Cheap is only cheap if review cost stays low
A lower-priced agent can be the right choice for internal summaries or classification, but it becomes expensive when humans must repair many outputs or absorb preventable failures.
- Compare total workflow cost, not only token or subscription price.
- Use one premium model as a quality baseline in every pilot.
- Do not optimize cost first for refunds, compliance, or legal extraction.
Where value models fit
Value-oriented agents are often useful for drafts, tags, routing, and internal notes. They need stricter boundaries when the output reaches customers or downstream systems automatically.
A simple decision rule
Use the least expensive agent that passes the task-specific quality threshold and does not create unacceptable critical failures. If review burden rises, the apparent savings may disappear.
How to read the ranking
ranking analysis only answers which agent performed better under the documented tasks and settings. It does not automatically decide which agent fits your business. Read overall score with language score, task type, critical-failure rate, format pass, and cost tier.

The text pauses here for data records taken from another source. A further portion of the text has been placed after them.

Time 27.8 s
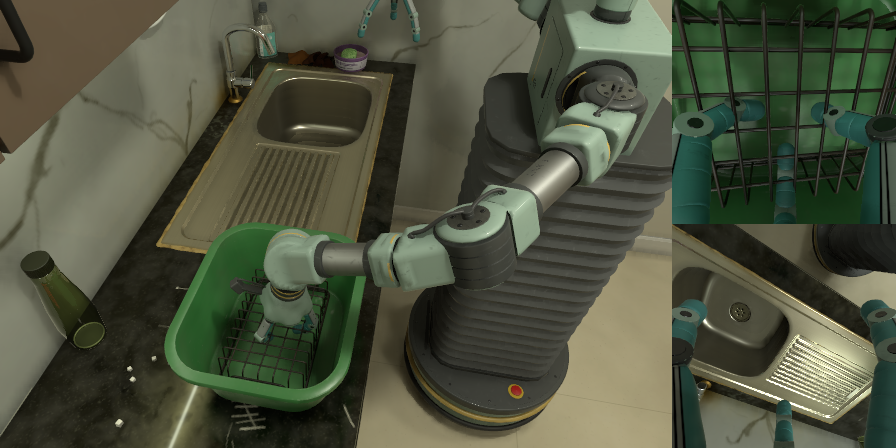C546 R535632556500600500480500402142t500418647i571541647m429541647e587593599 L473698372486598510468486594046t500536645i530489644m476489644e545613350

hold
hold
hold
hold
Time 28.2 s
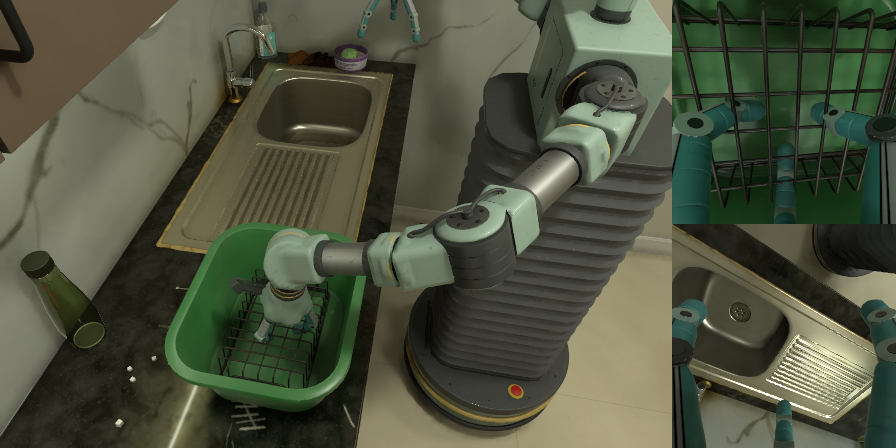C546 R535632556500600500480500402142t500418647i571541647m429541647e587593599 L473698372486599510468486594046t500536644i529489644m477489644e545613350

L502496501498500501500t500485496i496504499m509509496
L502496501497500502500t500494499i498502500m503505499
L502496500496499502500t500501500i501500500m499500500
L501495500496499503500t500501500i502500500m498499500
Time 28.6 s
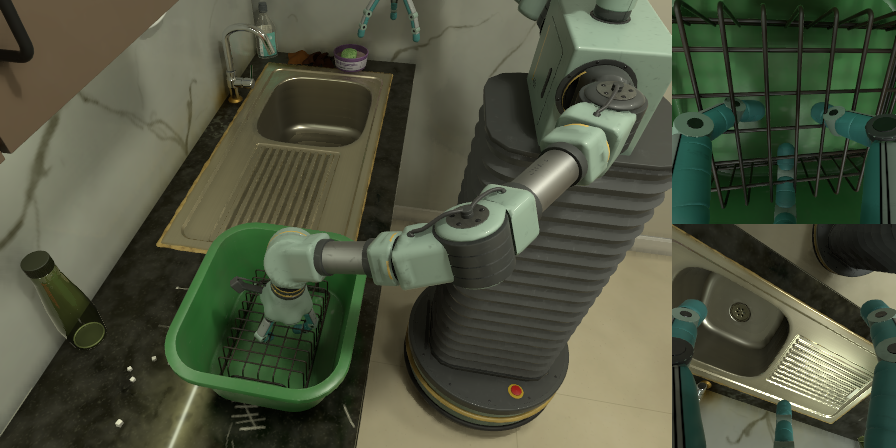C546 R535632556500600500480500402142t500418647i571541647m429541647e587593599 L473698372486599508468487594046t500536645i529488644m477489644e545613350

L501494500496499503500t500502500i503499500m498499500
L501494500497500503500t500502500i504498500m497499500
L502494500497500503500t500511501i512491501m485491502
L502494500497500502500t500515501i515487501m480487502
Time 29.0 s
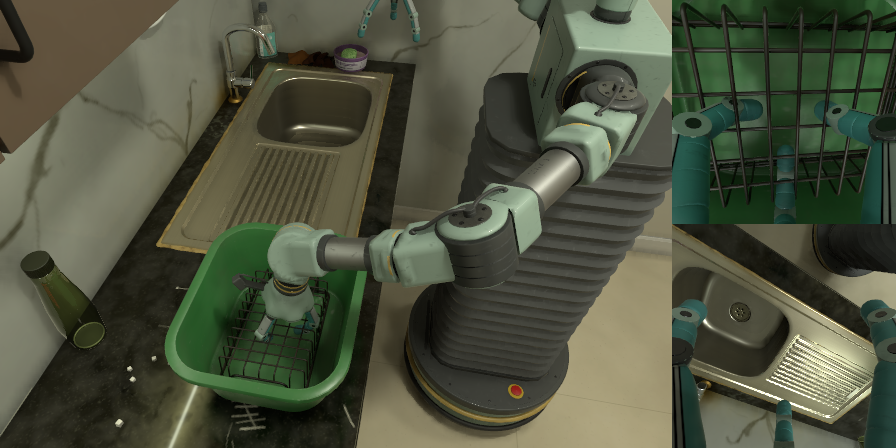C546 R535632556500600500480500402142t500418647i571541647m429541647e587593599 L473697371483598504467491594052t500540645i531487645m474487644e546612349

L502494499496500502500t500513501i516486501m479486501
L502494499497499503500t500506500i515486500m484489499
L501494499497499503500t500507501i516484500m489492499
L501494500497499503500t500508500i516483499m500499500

- Use overall score for fast sorting.
- Use language and task filters for shortlist quality.
- Use critical-failure rate to decide review depth.
When the first-place agent is not your winner
If the leading score comes from languages or task types you do not use, the leader may not be your best choice. Chinese support teams should not over-weight English writing, and extraction teams should not over-weight prose quality.
Pre-launch checklist
Before using this ranking in production, run a small retest with real inputs, edge cases, and a plan for what happens when the agent fails.
- Is there a clear human-review rule?
- Are model version and evaluation date recorded?
- Which outputs are not allowed to be sent or written automatically?
- Is there a fallback path when the agent fails?
A practical next step
If you are evaluating this ranking, start with ten real samples: three normal cases, three edge cases, two high-risk cases, and two cases with strict language or formatting requirements. Run two or three candidate agents and compare quality, repair time, and critical failures.